Re: Character Encoding Detection
In the past, people who were looking for a C/C++ library that could to guess** a text file's character encoding, would often be referred to Mozilla's Universal Charset Detector. AFAIK, Mozilla stopped maintaining this library many years ago, however, it seems to have been continued on GitHub:
https://github.com/Joungkyun/libchardet -- this is the upstream for several Linux distros, and I believe it still compiles on Windows (though perhaps now requiring MinGW).
** I say "guess" because it is impossible to determine an arbitrary text file's character encoding with 100% accuracy. It is entirely possible for a given byte sequence to decode to valid character sequences under multiple encodings. Mozilla UCD use heuristics / statistics to make an educated guess, but it is still just a guess.
Folks who are interested in charset detection might be curious to poke inside the source code of Mozilla UCD, to see how others approached the problem.
Re: Byte-order-marks (BOMs)
BOMs are a way to unambiguously indicate the encoding of a text file. At first glance, that sounds great. But in practice they can often be more trouble than they're worth:
- UTF-8 files are not required to have a BOM, and many (if not most) do not. UTF-16 and UTF-32 files are "required" to have a BOM, but the BOM can be either big-endian or little-endian, and some software will write UTF-16 without a BOM.
- BOMs can be a nuisance, because they are not always handled correctly by software. For example, if you concatenate two files:
Linux....
cat file1_with_bom.txt file2_with_bom.txt > combined.txt
Windows
copy file1_with_bom.txt + file2_with_bom.txt combined.txt
...then the BOM from file2.txt will be included in the middle of combined.txt, which can cause problems for software that is not expecting it -- and plenty of programs are not expecting it.
- Similar issues can arise when combining files programmatically.
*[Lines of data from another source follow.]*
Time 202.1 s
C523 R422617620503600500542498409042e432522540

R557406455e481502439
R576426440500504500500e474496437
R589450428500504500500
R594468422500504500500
For example Python is able to automatically detect/remove a BOM when reading a Unicode text file
if you open the file with a "-sig" encoding (e.g.
encoding="utf-8-sig"). Otherwise the BOM will be included as characters in the string that is read from the file, and it is the programmer's responsibility to remove it if necessary, which they often do not know they need to do. The situation is similar, though often slightly different, for other programming languages.
Some text editors mishandle BOMs, even if the only BOM in the file is correctly placed at the beginning. All this considered, I prefer to not use BOMs except maybe in controlled circumstances where all software that produces and consumes the files are known to be compliant and compatible with them. This would not be the case with AutoHotkey scripts (IMO), where users typically expect to be able to use their preferred text editor to edit scripts -- which might be any one of dozens of different programs -- and to be able to send those scripts as attachments to other people, who might be using some other text editor that might have differing support for BOMs.